In The Emperor of All Maladies, doctor and author Siddhartha Mukherjee describes how pioneering oncologists took increasingly severe steps to treat cancer patients in the late 19th and early 20th centuries. “Pumped up with self-confidence, bristling with conceit and hypnotized by the potency of medicine, oncologists pushed their patients—and their discipline—to the brink of disaster,” Mukherjee explains. One fallen hero is Dr. William Halsted, a leading surgeon whose gruesome radical mastectomies removed not only the breasts, but also the surrounding tissue, lymph nodes and pectoral muscles.

So it went in Afghanistan. Hypnotized by the apparent success of counterinsurgency doctrine in Iraq, U.S. officials examined the patient and prescribed wide-ranging treatment. As General Stanley McChrystal said during his Senate confirmation hearing in 2009, “Afghans face a combination of challenges . . . There is no simple answer. We must conduct a holistic counterinsurgency campaign and we must do it well.” Consequently, a more focused counterterrorism strategy, advocated by Vice President Biden and others, was jettisoned for a larger U.S. military footprint and grander goals.

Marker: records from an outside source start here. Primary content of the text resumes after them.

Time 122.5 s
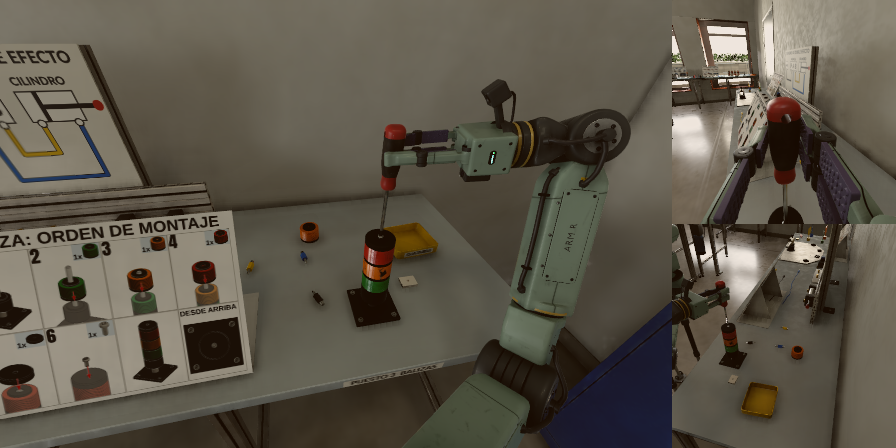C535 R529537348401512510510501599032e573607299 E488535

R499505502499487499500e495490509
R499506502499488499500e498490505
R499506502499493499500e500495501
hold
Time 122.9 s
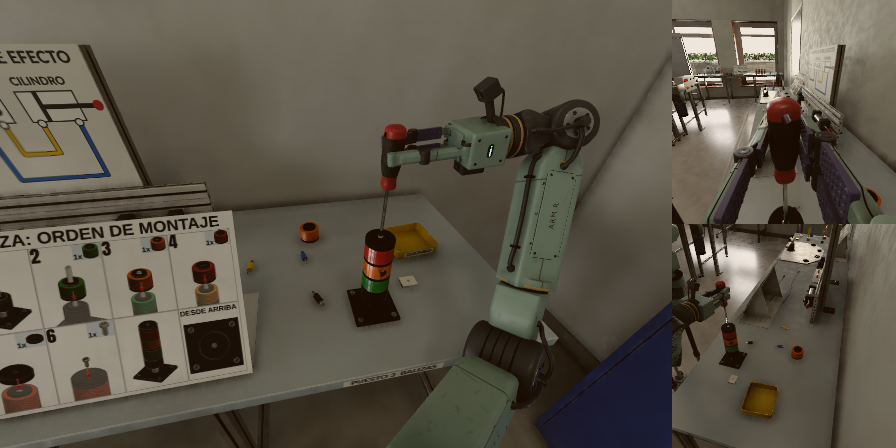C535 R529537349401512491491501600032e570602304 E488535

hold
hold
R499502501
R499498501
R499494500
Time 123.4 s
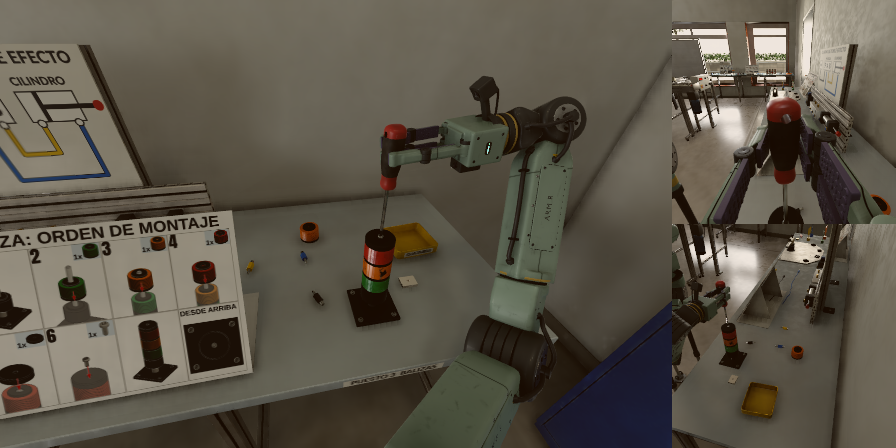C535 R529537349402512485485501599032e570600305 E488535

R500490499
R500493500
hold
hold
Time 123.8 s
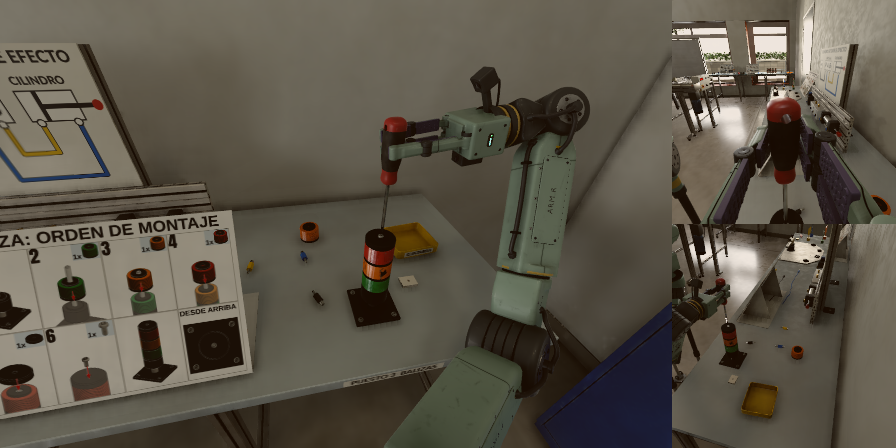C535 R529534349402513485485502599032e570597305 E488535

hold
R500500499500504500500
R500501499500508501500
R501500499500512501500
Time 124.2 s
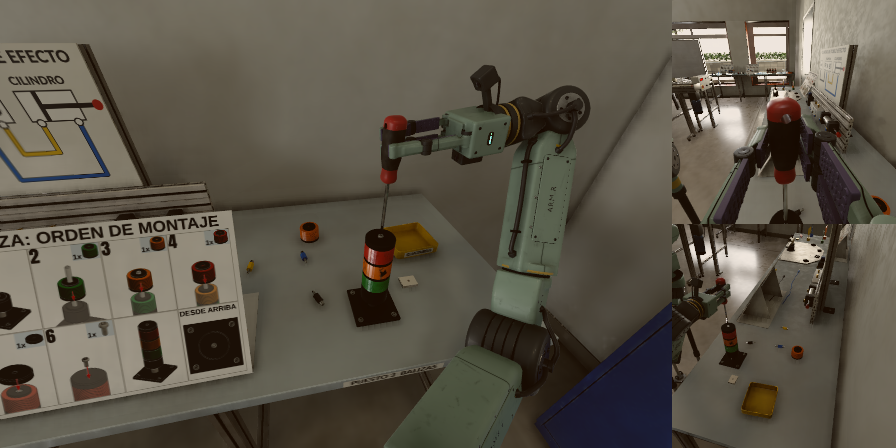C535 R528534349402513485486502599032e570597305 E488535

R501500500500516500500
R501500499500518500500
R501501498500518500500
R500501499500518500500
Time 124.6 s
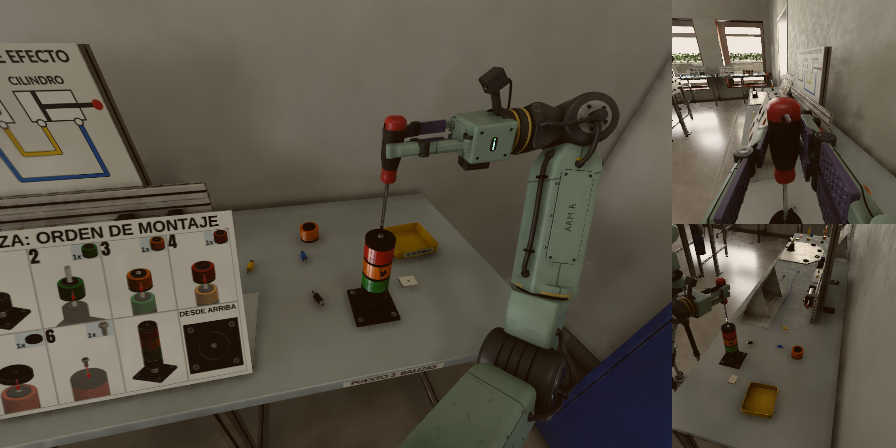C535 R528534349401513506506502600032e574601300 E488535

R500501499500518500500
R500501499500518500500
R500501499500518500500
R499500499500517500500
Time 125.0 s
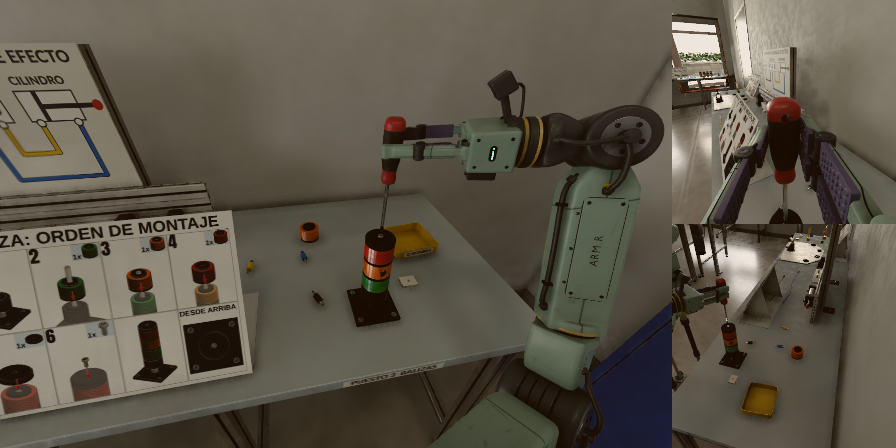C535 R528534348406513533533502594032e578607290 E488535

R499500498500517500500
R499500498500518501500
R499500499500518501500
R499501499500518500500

Cutting too deeply, America tried to transform Afghanistan’s opium economy. The Obama administration shifted its focus from drug eradication to interdiction in 2009, but it never gave up on the fantasy of enticing Afghan farmers to grow alternative crops. The idea of fighting terrorism by planting pomegranates seemed right at home among the yin-yang dictums of counterinsurgency doctrine like “the best weapons for counterinsurgency do not fire bullets.” Yet despite receiving over $6 billion from Uncle Sam for counternarcotics efforts since 2002, Afghanistan continues to produce roughly 90 percent of the world’s opium.

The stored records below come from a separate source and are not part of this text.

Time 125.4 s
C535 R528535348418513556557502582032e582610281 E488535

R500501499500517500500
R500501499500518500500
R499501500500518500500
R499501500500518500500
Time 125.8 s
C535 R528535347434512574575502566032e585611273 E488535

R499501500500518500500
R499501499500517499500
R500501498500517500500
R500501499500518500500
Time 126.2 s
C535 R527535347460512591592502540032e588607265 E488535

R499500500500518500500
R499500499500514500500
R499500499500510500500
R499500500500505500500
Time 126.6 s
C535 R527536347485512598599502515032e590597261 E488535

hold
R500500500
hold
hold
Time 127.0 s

Perhaps the grandest goal of all was curing Pakistan’s paranoia. While cooperating with the U.S. military in some areas, Pakistan has continued to provide safe haven for Taliban fighters and Al Qaeda operatives. In the face of Pakistan’s double game, some Western experts looked to India for solutions. The key to winning the war in Afghanistan, they argued, was brokering a peace between Pakistan and India on the status of Kashmir, a constant source of conflict since Pakistan’s independence in 1947.

Missions don’t creep with such thinking—they cascade. Indeed, both original goals seem absurd in light of today’s realities. Al Qaeda in Afghanistan and Pakistan has been decimated, but its demise had little to do with replacing opium or calming Pakistani fears. Meanwhile, Afghanistan’s political challenges—safe havens in Pakistan, corruption, drugs and poor governance—all remain.

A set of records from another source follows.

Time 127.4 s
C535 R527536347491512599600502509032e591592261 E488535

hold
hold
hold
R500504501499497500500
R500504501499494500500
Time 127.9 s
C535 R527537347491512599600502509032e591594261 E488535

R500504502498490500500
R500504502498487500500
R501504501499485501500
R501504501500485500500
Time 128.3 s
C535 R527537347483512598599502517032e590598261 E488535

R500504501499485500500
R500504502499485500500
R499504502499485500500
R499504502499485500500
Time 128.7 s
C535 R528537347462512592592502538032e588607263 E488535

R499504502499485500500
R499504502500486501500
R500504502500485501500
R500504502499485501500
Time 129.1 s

The holistic approach has been costly, but 9/11 cautions against pulling the plug and walking away. After being bombarded with campaign rhetoric, many Americans likely believe the current plan is just that: full withdrawal of U.S. forces by the end of 2014. But as Secretary Panetta has recently reminded the public, post-2014 troop levels will be announced in the coming weeks. To prevent Afghanistan from relapsing, the United States will likely maintain a small residual force for counter-terrorism missions, intelligence collection and training Afghan forces. In short, it will prescribe the limited treatment that was never tried.

Jonathan E. Hillman is a graduate student fellow at Harvard’s Belfer Center for Science and International Affairs.